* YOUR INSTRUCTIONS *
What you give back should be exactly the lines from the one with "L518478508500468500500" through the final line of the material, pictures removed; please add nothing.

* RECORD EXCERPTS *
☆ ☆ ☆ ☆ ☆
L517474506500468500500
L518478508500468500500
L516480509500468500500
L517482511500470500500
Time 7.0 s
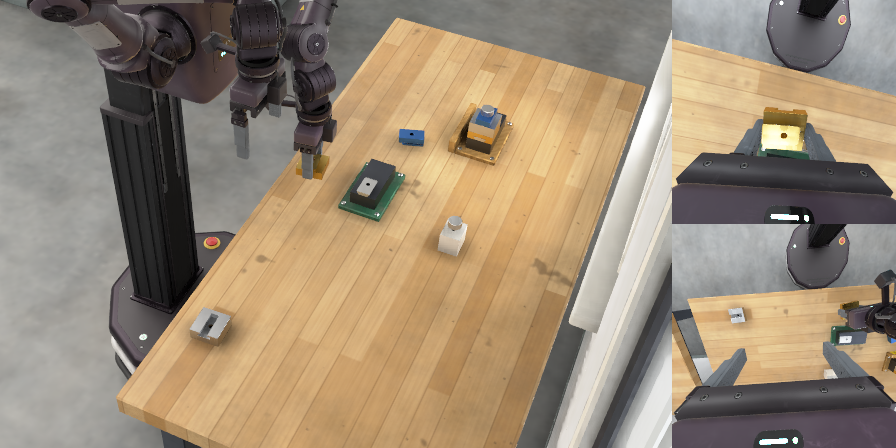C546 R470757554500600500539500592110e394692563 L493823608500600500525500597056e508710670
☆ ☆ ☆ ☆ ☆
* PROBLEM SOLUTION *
L518478508500468500500
L516480509500468500500
L517482511500470500500
Time 7.0 s
C546 R470757554500600500539500592110e394692563 L493823608500600500525500597056e508710670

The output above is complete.